Telephone costs are allowed under the rules set out in the Green Book, which governs MPs' expenses, while cameras could conceivably come under "purchase of hardware and software".

But claims are only allowed for "expenditure that it was necessary for a member to incur to ensure that he or she could properly perform his or her parliamentary duties".

Asked why his mobile bills were so high, Evans said it was "due to the fact of roaming [costs] when abroad".

"I still keep in touch with constituents and journalists, so when they phone me I still pick up a hefty chunk of the charges," he explained.

He pointed out that roaming charges were "coming down or being shelved" by many telephone companies, and added: "I will be turning my phone off when abroad and getting my staff to text me any calls I must make.

"I will prioritise them more effectively, hence lower charges."

Of the four cameras, the Conservative MP said: "We are currently using two in the office here ... and one broke, and one was stolen at some stage ... so we are currently operating the two.

"I have bought a video camera at my own expense at the tail end of last year [and] I will use it as a digital camera if necessary."

Guardian reader Tony Hacking brought Evans's expenses to the paper's attention.

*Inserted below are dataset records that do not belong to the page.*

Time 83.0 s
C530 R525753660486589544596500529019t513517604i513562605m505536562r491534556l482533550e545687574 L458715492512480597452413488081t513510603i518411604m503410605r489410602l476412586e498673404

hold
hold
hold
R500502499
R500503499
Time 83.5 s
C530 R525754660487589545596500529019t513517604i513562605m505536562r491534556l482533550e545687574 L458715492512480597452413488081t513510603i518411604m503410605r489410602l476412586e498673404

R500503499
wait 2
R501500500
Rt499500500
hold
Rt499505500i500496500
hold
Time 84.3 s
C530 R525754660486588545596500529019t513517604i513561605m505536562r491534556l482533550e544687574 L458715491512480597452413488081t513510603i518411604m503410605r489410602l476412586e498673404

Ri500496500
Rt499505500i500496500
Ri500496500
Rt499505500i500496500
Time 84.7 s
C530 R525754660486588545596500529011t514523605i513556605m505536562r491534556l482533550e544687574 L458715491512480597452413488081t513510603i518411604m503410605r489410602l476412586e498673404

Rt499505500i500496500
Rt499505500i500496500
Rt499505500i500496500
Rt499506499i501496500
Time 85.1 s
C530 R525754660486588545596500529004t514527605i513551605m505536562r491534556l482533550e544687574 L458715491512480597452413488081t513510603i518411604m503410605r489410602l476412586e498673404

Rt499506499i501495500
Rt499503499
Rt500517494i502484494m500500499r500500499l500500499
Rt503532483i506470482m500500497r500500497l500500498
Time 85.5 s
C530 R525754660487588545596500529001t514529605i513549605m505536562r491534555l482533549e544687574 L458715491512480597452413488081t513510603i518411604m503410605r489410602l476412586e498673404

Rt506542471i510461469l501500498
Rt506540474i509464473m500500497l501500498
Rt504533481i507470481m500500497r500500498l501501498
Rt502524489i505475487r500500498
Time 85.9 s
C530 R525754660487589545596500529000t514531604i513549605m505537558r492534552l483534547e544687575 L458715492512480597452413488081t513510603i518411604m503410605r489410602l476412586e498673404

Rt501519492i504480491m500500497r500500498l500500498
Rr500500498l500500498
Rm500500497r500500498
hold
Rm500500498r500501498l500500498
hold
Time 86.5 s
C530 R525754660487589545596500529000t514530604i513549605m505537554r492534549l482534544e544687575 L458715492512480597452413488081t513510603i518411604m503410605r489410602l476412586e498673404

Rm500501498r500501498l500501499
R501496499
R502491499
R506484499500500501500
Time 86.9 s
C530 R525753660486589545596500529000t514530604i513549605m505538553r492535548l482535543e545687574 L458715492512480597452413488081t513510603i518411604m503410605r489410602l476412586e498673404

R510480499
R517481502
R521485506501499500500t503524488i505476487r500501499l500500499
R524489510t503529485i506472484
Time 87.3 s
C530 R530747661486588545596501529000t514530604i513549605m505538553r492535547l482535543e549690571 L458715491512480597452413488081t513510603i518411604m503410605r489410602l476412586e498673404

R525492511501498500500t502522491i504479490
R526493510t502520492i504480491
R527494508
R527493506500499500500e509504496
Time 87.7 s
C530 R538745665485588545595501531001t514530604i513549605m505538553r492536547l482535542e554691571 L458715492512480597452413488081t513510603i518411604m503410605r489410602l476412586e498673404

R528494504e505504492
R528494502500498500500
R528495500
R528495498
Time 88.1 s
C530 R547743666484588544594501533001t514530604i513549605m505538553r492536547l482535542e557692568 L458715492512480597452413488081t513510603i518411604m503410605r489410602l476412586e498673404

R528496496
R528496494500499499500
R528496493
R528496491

Evans is his MP.

He said he had compared his accounts with those of Jack Straw, a neighbouring MP, and found that while Straw's appeared to be "straightforward and businesslike", Evans's "seemed more like indulging an interest in electronic gadgets".

Hacking said: "I have worked in business where expenses were fairly but scrupulously expected to be fully explained.

"I have also worked at a senior level in a high school where auditors expected and checked to ensure that I could account for every laptop, mouse and keyboard.

"The governors of the school knew how I was spending every pound of the £2.5m budget."

He said he did not believe Evans's expenses were in the same league as those of some MPs, "but they do look offhand and casual in a way that, if I had the same approach, there would have been serious questions raised about my positions in business and education".

He added: "I have certainly known of headteachers who have been dismissed for 'financial irregularities' of the kind which some MPs have dismissed as 'within the rules'."

Hacking said he was angry that MPs had "muddied the water" since the Telegraph first obtained an unedited disk of expenses details and began publishing revelations in May.

Parliamentarians, he said, had "prevaricated so that the issue is still unresolved and things will drift back to the usual".

"Perhaps MPs should show the same professionalism as teachers and work throughout the recess to develop a framework of professional standards for politicians," he added.

The Guardian's exercise has yielded hundreds of pieces of information from readers, which reporters will continue to examine.

Reader Ian Fairbarn pointed out that Oliver Heald, the Conservative MP for Hertfordshire North East, had on two occasions double claimed for the same month's £250 worth of petty cash.

In both September and October 2007, Heald claimed for September's £250, while in both November and December 2006 he claimed for November's £250.

The MP said the double claims were due to "administrative errors where months were inadvertently mismarked", adding: "I did not claim for other months in each year, so the annual totals did not exceed the maximum."

Without commenting on the individual case, a spokesman for the Commons Department of Resources said this behaviour would probably fall within the rules.

Another reader, Mike Ion, discovered that Mark Pritchard, the Tory MP for the Wrekin, had claimed £131.60 for placing a Conservative advert in the Telford Journal.

The Department of Resources spokesman said MPs were not allowed to claim for the costs of any party political campaigning.

Pritchard said: "From my recollection, this advert was for a surgery." This would not be party political.